Com a noite caindo, montei meu cavalo e galopamos até o rio, perdido na floresta. Chegamos por volta das nove. Amarrei o cavalo a uma árvore e segui até a margem do rio. Coloquei minha bolsa no chão e retirei uma combuca de barro, colocando-a diante de mim. Em seguida, tirei uma adaga de prata, com uma esmeralda no cabo. Organizei todos os itens ao redor de mim. Para o feitiço, a pureza é essencial, tanto carnal quanto espiritual. Separei três recipientes artesanais com símbolos diferentes.

O recipiente com o pentagrama é para armazenar meu sangue fresco.

O recipiente com a figura de um homo sapiens representa o corpo. Quando a lua refletir na água do rio, este recipiente será preenchido com água.

O recipiente com o coração tem vários significados. Nenhum deles é de interesse real, mas, como disse, a pureza é crucial para o feitiço. Portanto, coloquei mel neste recipiente.

Peguei a adaga e fiz um corte profundo na palma da minha mão, deixando o sangue escorrer para dentro do recipiente com o pentagrama.

Separei ervas, joguei-as na combuca e amassei-as até extrair o líquido necessário. Olhei para o céu, onde o eclipse começava a se formar. Ajoelhei-me, desabotoando meu vestido e deixando-o escorregar pelo meu corpo.

Quando fiquei completamente nua, comecei o ritual.

- Mo fẹ ohun ti diẹ ni. Mo fẹ akọbẹ ti o yipada laarin buluu ti okun ati alawọ ewe ti iseda. Mo fẹ irawọ to lagbara ati akọni. Mo fẹ ẹ. O ti o ti samisi fun mi. Iyẹn ni lilọ kọja awọn aala ti aaye ati akoko. Iyẹn kọju si ohunkohun. Ti o rin ni ọsan ati ni alẹ. Angẹli ati ẹmi eṣu òkunkun ati ina. - Recitei as palavras, misturando o conteúdo dos recipientes dentro da combuca.

A lua começou a mudar para um tom azul profundo. Levantei a combuca e caminhei para dentro do rio.

- Mo fẹ ohun ti diẹ ni. Mo fẹ akọbẹ ti o yipada laarin buluu ti okun ati alawọ ewe ti iseda. Mo fẹ irawọ to lagbara ati akọni. Mo fẹ ẹ. O ti o ti samisi fun mi. Iyẹn ni lilọ kọja awọn aala ti aaye ati akoko. Iyẹn kọju si ohunkohun. Ti o rin ni ọsan ati ni alẹ. Angẹli ati ẹmi eṣu òkunkun ati ina. - Repeti, erguendo o recipiente para o alto, meus olhos fixos no céu.

A lua mudou novamente, desta vez para um verde doentio e perturbador.

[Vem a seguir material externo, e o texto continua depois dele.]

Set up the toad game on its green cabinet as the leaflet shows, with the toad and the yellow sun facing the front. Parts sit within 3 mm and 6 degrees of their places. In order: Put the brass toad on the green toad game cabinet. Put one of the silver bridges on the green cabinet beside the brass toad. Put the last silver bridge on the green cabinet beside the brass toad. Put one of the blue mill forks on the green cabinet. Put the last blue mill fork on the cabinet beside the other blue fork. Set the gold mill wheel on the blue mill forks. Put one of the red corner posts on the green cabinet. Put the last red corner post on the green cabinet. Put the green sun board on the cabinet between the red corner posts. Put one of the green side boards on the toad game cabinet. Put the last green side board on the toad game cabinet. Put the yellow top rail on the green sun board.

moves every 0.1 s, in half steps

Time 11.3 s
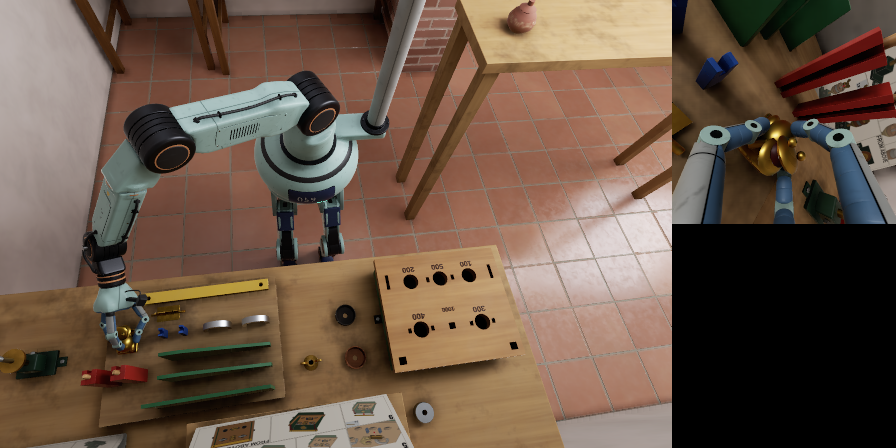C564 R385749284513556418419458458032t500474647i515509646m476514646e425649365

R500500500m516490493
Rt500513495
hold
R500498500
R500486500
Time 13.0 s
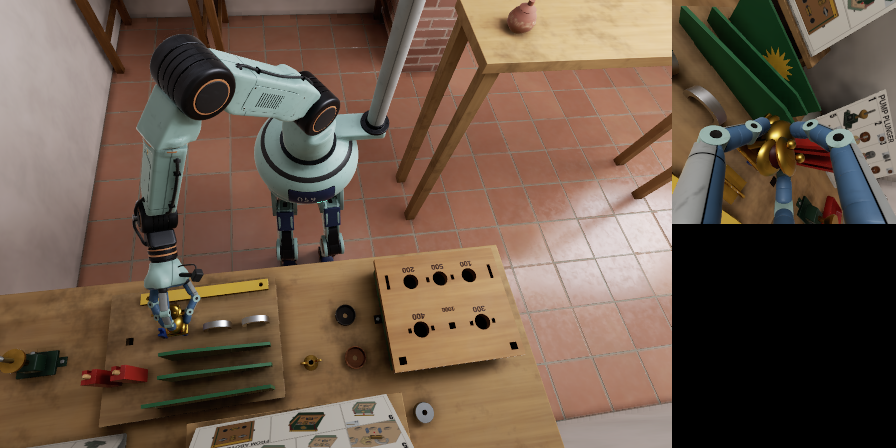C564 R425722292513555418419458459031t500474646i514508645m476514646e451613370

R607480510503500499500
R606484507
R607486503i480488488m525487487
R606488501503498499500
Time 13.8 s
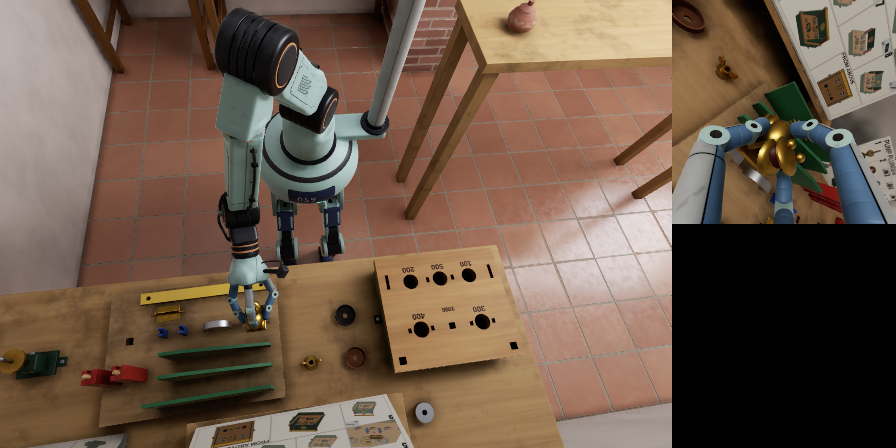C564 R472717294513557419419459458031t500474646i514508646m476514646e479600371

- Mo fẹ ohun ti diẹ ni. Mo fẹ akọbẹ ti o yipada laarin buluu ti okun ati alawọ ewe ti iseda. Mo fẹ irawọ to lagbara ati akọni. Mo fẹ ẹ. O ti o ti samisi fun mi. Iyẹn ni lilọ kọja awọn aala ti aaye ati akoko. Iyẹn kọju si ohunkohun. Ti o rin ni ọsan ati ni alẹ. Angẹli ati ẹmi eṣu òkunkun ati ina. - Repeti pela terceira e última vez, a minha voz um sussurro carregado de intenção sinistra.

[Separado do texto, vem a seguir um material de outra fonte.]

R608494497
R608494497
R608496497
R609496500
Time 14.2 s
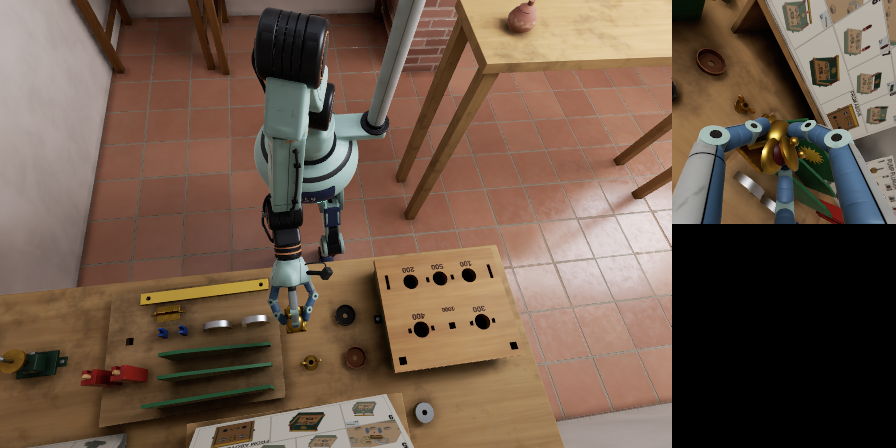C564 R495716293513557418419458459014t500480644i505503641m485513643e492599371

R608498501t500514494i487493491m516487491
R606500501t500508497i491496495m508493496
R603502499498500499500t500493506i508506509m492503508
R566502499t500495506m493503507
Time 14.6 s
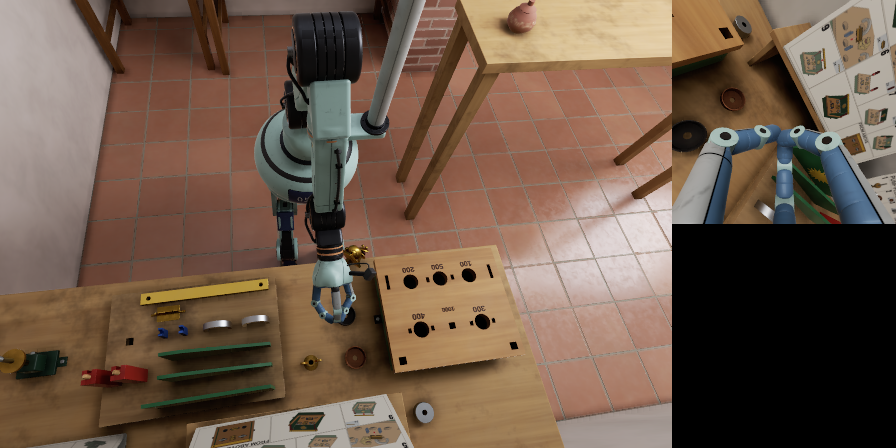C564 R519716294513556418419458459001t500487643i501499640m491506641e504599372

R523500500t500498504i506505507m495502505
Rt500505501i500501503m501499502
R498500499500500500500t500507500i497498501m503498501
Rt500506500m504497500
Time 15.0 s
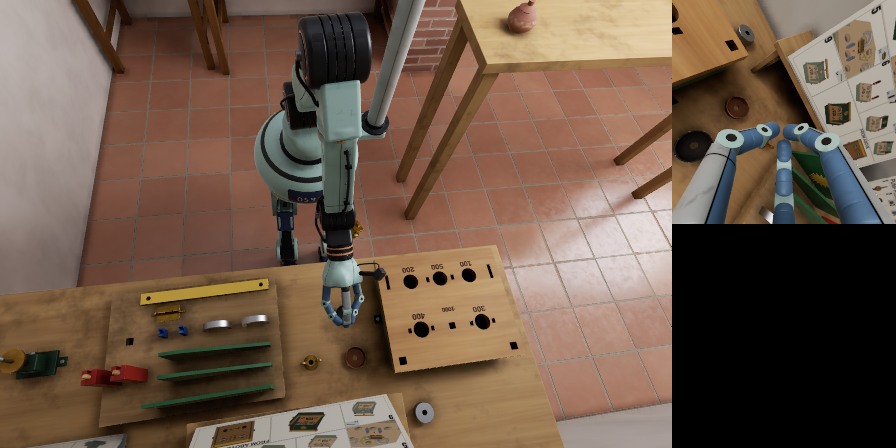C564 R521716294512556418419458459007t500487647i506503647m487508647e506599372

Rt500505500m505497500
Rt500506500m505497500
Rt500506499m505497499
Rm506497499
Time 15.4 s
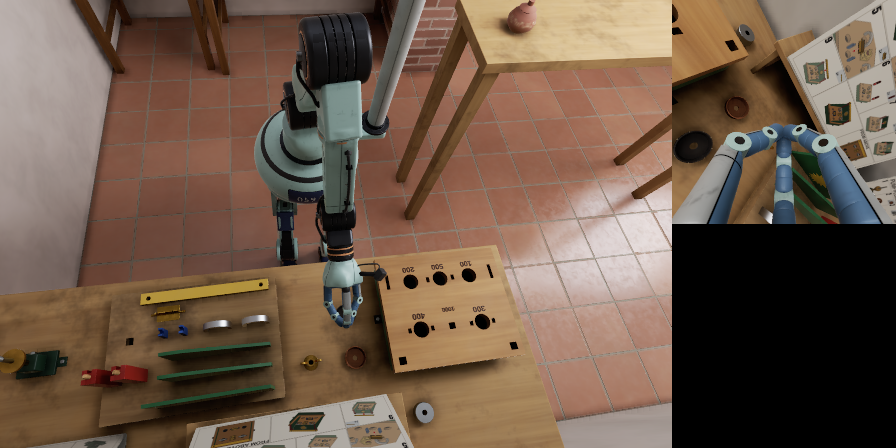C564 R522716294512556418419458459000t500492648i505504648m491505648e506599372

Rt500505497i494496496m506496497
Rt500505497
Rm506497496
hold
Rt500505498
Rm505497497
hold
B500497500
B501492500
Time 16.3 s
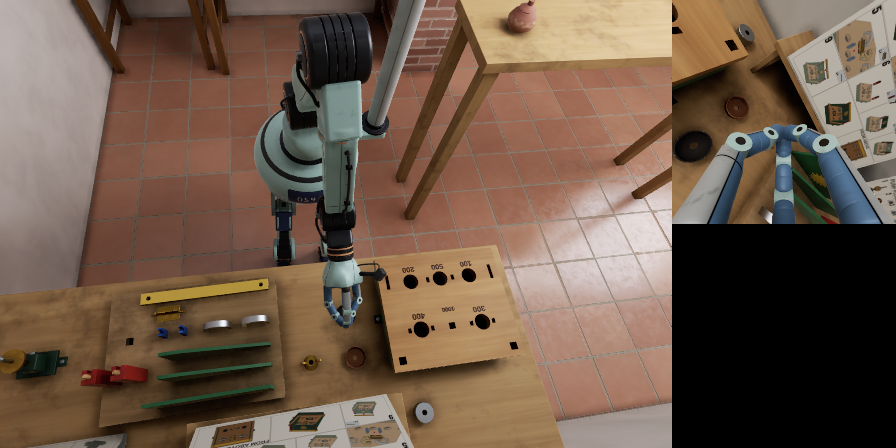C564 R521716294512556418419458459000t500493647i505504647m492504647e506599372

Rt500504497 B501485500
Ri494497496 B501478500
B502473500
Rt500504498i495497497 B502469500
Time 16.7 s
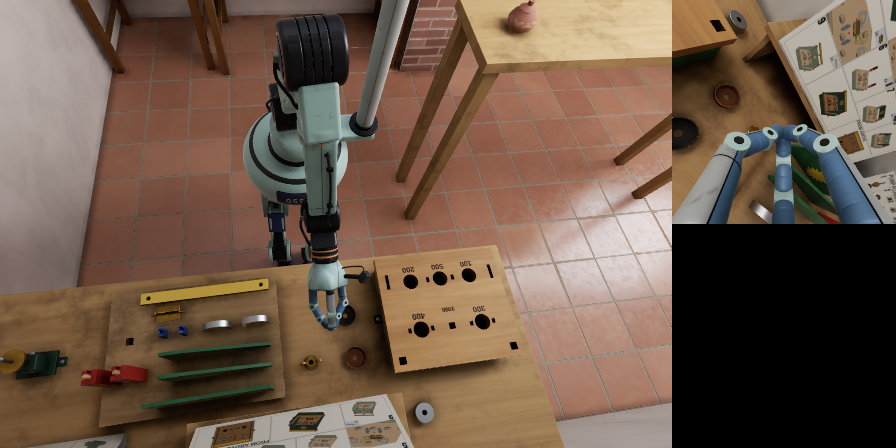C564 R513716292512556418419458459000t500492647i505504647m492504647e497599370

O conteúdo dentro da combuca começou a pegar fogo, as cores oscilando freneticamente entre azul e verde, lançando sombras que dançavam nas árvores ao redor. Deitei-me sobre as águas geladas do rio, boiando com a combuca sobre minha barriga, permitindo que as chamas e as luzes da lua refletissem sobre meu corpo nu. Quando a lua voltou ao seu estado normal, o fogo se extinguiu, deixando apenas cinzas e o aroma de algo profundo e primordial. Levantei-me da água, segurando o recipiente com firmeza. O fogo transformara os ingredientes em pó negro e fumegante.

- Que assim seja feito. - Sussurrei com uma frieza mortal antes de lançar o pó para o alto, permitindo que o vento levasse os vestígios de meu ritual.

Na juventude, cometemos muitas loucuras. E certamente esta foi a maior e mais aterrorizante de todas.